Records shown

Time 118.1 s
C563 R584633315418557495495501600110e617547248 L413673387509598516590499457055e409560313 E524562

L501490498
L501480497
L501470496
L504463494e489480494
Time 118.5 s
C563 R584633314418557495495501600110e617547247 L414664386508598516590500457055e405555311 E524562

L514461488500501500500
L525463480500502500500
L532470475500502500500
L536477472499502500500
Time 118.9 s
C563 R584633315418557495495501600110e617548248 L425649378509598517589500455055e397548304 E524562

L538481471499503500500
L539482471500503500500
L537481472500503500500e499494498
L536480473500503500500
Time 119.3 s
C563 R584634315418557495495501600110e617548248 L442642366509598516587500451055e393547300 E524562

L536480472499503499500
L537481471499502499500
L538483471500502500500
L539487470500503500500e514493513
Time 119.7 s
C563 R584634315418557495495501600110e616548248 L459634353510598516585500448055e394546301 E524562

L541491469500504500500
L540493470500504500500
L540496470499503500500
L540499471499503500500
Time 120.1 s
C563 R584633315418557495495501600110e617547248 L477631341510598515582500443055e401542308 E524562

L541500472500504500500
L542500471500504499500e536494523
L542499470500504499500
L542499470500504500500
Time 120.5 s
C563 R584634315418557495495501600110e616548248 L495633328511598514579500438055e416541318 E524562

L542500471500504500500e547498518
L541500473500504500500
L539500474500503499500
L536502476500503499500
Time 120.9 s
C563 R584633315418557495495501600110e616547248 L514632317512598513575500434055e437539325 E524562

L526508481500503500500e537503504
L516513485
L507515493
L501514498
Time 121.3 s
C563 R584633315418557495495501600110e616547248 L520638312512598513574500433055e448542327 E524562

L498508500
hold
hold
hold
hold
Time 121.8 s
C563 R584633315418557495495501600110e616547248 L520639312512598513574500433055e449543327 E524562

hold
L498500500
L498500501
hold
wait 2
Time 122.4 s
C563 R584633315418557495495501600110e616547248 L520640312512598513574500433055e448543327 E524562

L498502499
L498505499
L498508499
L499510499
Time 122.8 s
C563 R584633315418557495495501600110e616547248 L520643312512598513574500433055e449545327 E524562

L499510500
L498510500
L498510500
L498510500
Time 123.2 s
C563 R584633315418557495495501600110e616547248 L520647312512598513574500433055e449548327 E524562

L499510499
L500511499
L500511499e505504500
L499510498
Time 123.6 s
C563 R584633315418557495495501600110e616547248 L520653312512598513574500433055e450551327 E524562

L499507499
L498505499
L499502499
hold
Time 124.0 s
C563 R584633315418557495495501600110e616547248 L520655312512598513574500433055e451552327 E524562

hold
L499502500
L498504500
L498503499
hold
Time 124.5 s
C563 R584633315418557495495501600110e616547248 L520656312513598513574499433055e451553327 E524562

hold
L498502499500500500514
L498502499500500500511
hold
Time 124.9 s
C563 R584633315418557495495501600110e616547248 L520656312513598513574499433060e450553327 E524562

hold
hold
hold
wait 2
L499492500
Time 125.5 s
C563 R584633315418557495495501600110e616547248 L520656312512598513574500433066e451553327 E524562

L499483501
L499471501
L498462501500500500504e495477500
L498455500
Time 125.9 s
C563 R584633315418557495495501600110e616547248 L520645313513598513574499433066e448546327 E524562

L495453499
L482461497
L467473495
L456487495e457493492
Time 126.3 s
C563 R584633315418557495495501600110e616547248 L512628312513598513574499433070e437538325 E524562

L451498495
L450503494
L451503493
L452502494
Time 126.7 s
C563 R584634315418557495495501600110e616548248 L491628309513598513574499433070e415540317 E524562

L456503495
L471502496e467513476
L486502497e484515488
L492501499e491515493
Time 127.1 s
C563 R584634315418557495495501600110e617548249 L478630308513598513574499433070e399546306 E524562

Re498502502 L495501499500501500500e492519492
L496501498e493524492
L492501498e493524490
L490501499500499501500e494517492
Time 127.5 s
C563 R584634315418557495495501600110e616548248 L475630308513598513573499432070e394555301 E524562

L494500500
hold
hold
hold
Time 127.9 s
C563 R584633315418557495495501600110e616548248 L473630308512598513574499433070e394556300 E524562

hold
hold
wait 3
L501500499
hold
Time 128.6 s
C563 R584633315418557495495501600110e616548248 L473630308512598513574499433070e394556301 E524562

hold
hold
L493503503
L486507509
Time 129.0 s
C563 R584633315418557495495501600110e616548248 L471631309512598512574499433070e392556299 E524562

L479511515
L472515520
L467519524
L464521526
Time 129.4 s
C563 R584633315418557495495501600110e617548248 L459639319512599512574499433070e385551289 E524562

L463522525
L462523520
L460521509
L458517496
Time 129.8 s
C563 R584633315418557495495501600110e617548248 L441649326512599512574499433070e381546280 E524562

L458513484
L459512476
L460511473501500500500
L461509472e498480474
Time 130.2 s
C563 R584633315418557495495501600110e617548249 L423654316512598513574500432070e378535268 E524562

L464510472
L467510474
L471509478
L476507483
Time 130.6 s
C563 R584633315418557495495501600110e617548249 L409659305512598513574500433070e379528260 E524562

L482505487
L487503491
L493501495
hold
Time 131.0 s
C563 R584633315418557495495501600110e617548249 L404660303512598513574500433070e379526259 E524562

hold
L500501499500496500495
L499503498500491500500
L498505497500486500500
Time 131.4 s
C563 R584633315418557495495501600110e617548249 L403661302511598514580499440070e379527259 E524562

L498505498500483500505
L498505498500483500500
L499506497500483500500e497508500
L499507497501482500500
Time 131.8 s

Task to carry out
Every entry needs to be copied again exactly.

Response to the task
Time 118.1 s
C563 R584633315418557495495501600110e617547248 L413673387509598516590499457055e409560313 E524562

L501490498
L501480497
L501470496
L504463494e489480494
Time 118.5 s
C563 R584633314418557495495501600110e617547247 L414664386508598516590500457055e405555311 E524562

L514461488500501500500
L525463480500502500500
L532470475500502500500
L536477472499502500500
Time 118.9 s
C563 R584633315418557495495501600110e617548248 L425649378509598517589500455055e397548304 E524562

L538481471499503500500
L539482471500503500500
L537481472500503500500e499494498
L536480473500503500500
Time 119.3 s
C563 R584634315418557495495501600110e617548248 L442642366509598516587500451055e393547300 E524562

L536480472499503499500
L537481471499502499500
L538483471500502500500
L539487470500503500500e514493513
Time 119.7 s
C563 R584634315418557495495501600110e616548248 L459634353510598516585500448055e394546301 E524562

L541491469500504500500
L540493470500504500500
L540496470499503500500
L540499471499503500500
Time 120.1 s
C563 R584633315418557495495501600110e617547248 L477631341510598515582500443055e401542308 E524562

L541500472500504500500
L542500471500504499500e536494523
L542499470500504499500
L542499470500504500500
Time 120.5 s
C563 R584634315418557495495501600110e616548248 L495633328511598514579500438055e416541318 E524562

L542500471500504500500e547498518
L541500473500504500500
L539500474500503499500
L536502476500503499500
Time 120.9 s
C563 R584633315418557495495501600110e616547248 L514632317512598513575500434055e437539325 E524562

L526508481500503500500e537503504
L516513485
L507515493
L501514498
Time 121.3 s
C563 R584633315418557495495501600110e616547248 L520638312512598513574500433055e448542327 E524562

L498508500
hold
hold
hold
hold
Time 121.8 s
C563 R584633315418557495495501600110e616547248 L520639312512598513574500433055e449543327 E524562

hold
L498500500
L498500501
hold
wait 2
Time 122.4 s
C563 R584633315418557495495501600110e616547248 L520640312512598513574500433055e448543327 E524562

L498502499
L498505499
L498508499
L499510499
Time 122.8 s
C563 R584633315418557495495501600110e616547248 L520643312512598513574500433055e449545327 E524562

L499510500
L498510500
L498510500
L498510500
Time 123.2 s
C563 R584633315418557495495501600110e616547248 L520647312512598513574500433055e449548327 E524562

L499510499
L500511499
L500511499e505504500
L499510498
Time 123.6 s
C563 R584633315418557495495501600110e616547248 L520653312512598513574500433055e450551327 E524562

L499507499
L498505499
L499502499
hold
Time 124.0 s
C563 R584633315418557495495501600110e616547248 L520655312512598513574500433055e451552327 E524562

hold
L499502500
L498504500
L498503499
hold
Time 124.5 s
C563 R584633315418557495495501600110e616547248 L520656312513598513574499433055e451553327 E524562

hold
L498502499500500500514
L498502499500500500511
hold
Time 124.9 s
C563 R584633315418557495495501600110e616547248 L520656312513598513574499433060e450553327 E524562

hold
hold
hold
wait 2
L499492500
Time 125.5 s
C563 R584633315418557495495501600110e616547248 L520656312512598513574500433066e451553327 E524562

L499483501
L499471501
L498462501500500500504e495477500
L498455500
Time 125.9 s
C563 R584633315418557495495501600110e616547248 L520645313513598513574499433066e448546327 E524562

L495453499
L482461497
L467473495
L456487495e457493492
Time 126.3 s
C563 R584633315418557495495501600110e616547248 L512628312513598513574499433070e437538325 E524562

L451498495
L450503494
L451503493
L452502494
Time 126.7 s
C563 R584634315418557495495501600110e616548248 L491628309513598513574499433070e415540317 E524562

L456503495
L471502496e467513476
L486502497e484515488
L492501499e491515493
Time 127.1 s
C563 R584634315418557495495501600110e617548249 L478630308513598513574499433070e399546306 E524562

Re498502502 L495501499500501500500e492519492
L496501498e493524492
L492501498e493524490
L490501499500499501500e494517492
Time 127.5 s
C563 R584634315418557495495501600110e616548248 L475630308513598513573499432070e394555301 E524562

L494500500
hold
hold
hold
Time 127.9 s
C563 R584633315418557495495501600110e616548248 L473630308512598513574499433070e394556300 E524562

hold
hold
wait 3
L501500499
hold
Time 128.6 s
C563 R584633315418557495495501600110e616548248 L473630308512598513574499433070e394556301 E524562

hold
hold
L493503503
L486507509
Time 129.0 s
C563 R584633315418557495495501600110e616548248 L471631309512598512574499433070e392556299 E524562

L479511515
L472515520
L467519524
L464521526
Time 129.4 s
C563 R584633315418557495495501600110e617548248 L459639319512599512574499433070e385551289 E524562

L463522525
L462523520
L460521509
L458517496
Time 129.8 s
C563 R584633315418557495495501600110e617548248 L441649326512599512574499433070e381546280 E524562

L458513484
L459512476
L460511473501500500500
L461509472e498480474
Time 130.2 s
C563 R584633315418557495495501600110e617548249 L423654316512598513574500432070e378535268 E524562

L464510472
L467510474
L471509478
L476507483
Time 130.6 s
C563 R584633315418557495495501600110e617548249 L409659305512598513574500433070e379528260 E524562

L482505487
L487503491
L493501495
hold
Time 131.0 s
C563 R584633315418557495495501600110e617548249 L404660303512598513574500433070e379526259 E524562

hold
L500501499500496500495
L499503498500491500500
L498505497500486500500
Time 131.4 s
C563 R584633315418557495495501600110e617548249 L403661302511598514580499440070e379527259 E524562

L498505498500483500505
L498505498500483500500
L499506497500483500500e497508500
L499507497501482500500
Time 131.8 s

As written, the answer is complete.